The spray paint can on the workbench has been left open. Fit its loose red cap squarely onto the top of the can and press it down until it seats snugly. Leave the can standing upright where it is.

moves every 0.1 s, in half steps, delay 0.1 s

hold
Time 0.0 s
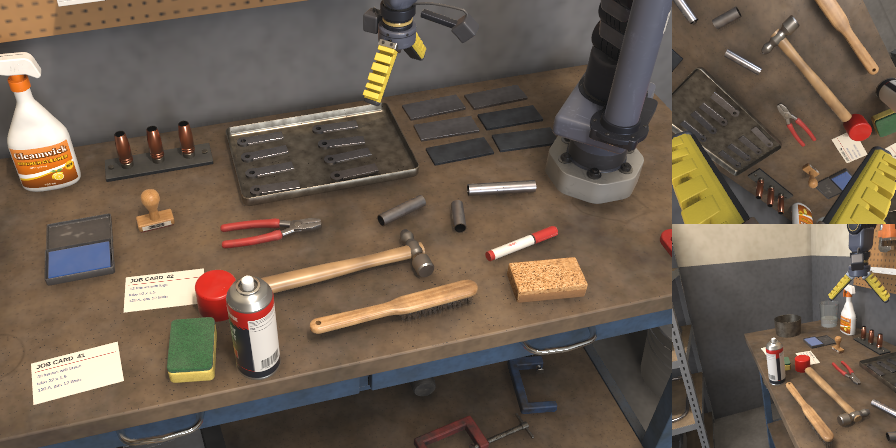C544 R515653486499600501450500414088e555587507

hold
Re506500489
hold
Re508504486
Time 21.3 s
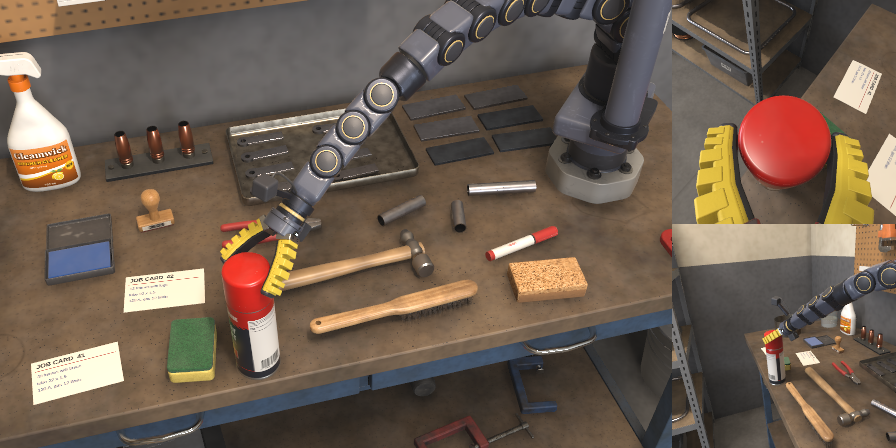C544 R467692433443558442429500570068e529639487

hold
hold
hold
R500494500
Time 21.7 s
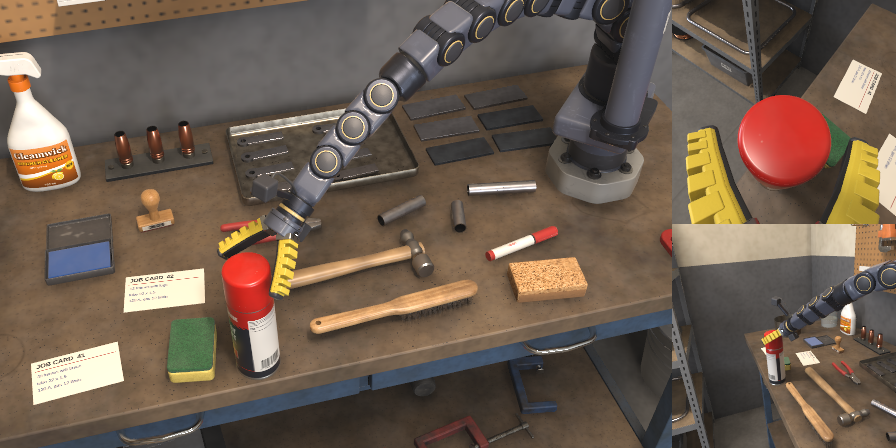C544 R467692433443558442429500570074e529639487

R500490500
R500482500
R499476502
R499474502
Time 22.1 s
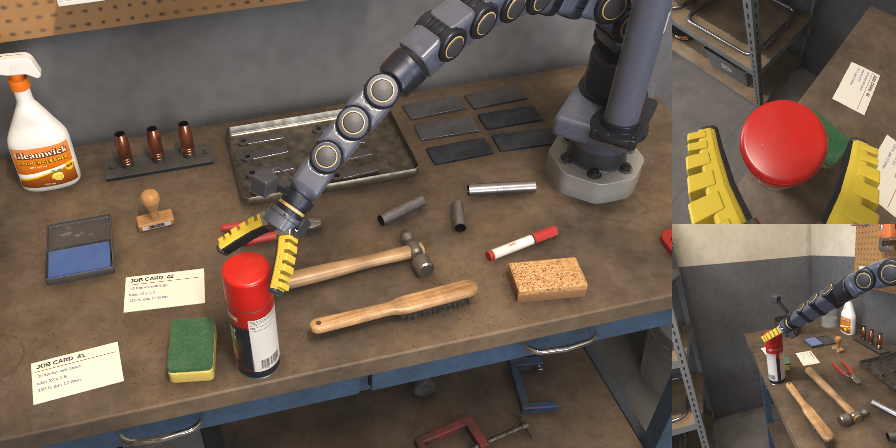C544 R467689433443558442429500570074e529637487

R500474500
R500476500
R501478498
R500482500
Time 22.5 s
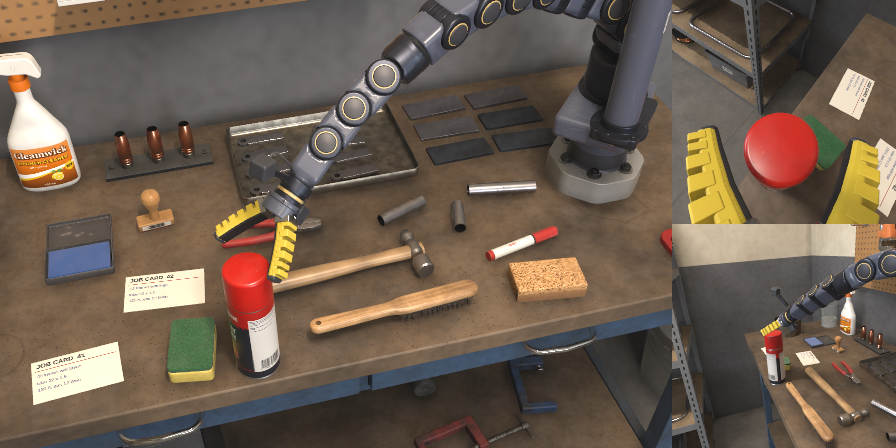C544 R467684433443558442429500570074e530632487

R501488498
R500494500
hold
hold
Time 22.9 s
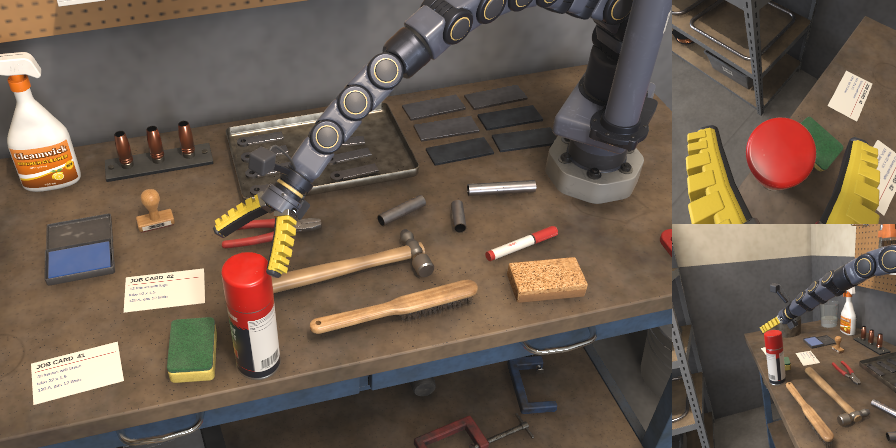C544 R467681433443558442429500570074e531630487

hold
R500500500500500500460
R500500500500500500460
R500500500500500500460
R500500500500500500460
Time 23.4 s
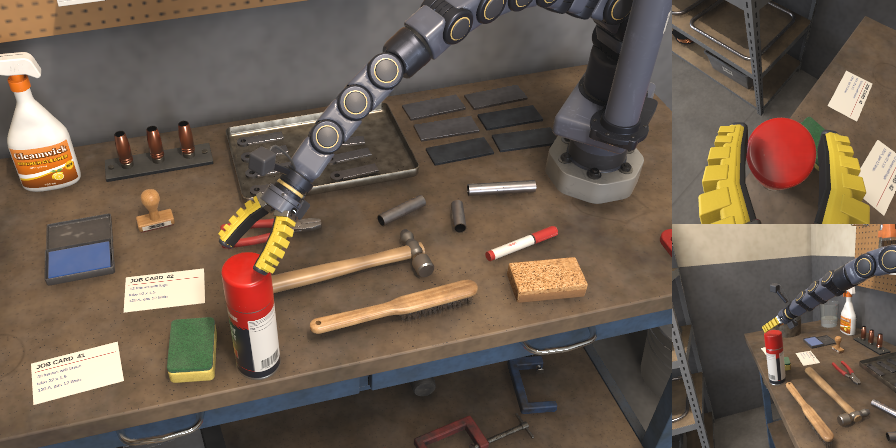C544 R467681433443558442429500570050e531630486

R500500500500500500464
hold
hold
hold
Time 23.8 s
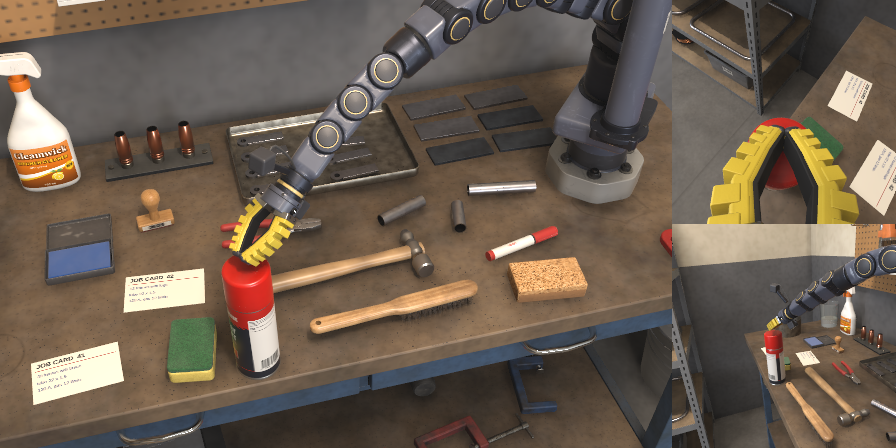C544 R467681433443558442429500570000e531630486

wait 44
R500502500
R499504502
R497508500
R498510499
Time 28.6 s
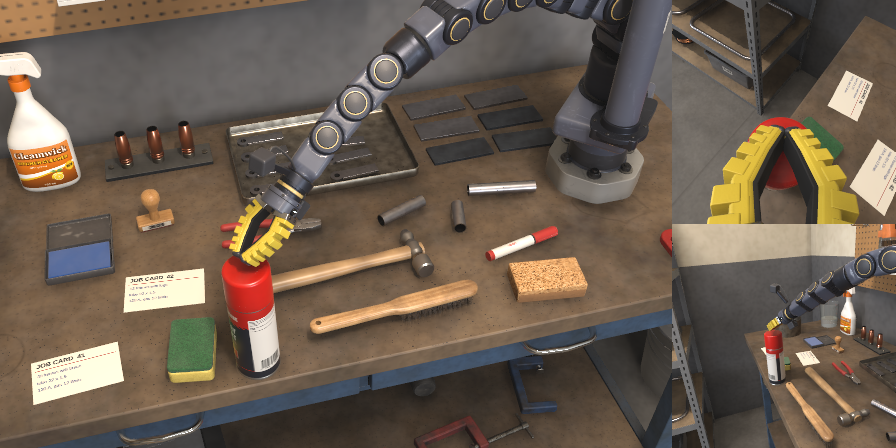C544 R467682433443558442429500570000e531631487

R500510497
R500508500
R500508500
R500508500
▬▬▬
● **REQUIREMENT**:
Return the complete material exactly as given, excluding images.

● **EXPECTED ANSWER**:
The spray paint can on the workbench has been left open. Fit its loose red cap squarely onto the top of the can and press it down until it seats snugly. Leave the can standing upright where it is.

moves every 0.1 s, in half steps, delay 0.1 s

hold
Time 0.0 s
C544 R515653486499600501450500414088e555587507

hold
Re506500489
hold
Re508504486
Time 21.3 s
C544 R467692433443558442429500570068e529639487

hold
hold
hold
R500494500
Time 21.7 s
C544 R467692433443558442429500570074e529639487

R500490500
R500482500
R499476502
R499474502
Time 22.1 s
C544 R467689433443558442429500570074e529637487

R500474500
R500476500
R501478498
R500482500
Time 22.5 s
C544 R467684433443558442429500570074e530632487

R501488498
R500494500
hold
hold
Time 22.9 s
C544 R467681433443558442429500570074e531630487

hold
R500500500500500500460
R500500500500500500460
R500500500500500500460
R500500500500500500460
Time 23.4 s
C544 R467681433443558442429500570050e531630486

R500500500500500500464
hold
hold
hold
Time 23.8 s
C544 R467681433443558442429500570000e531630486

wait 44
R500502500
R499504502
R497508500
R498510499
Time 28.6 s
C544 R467682433443558442429500570000e531631487

R500510497
R500508500
R500508500
R500508500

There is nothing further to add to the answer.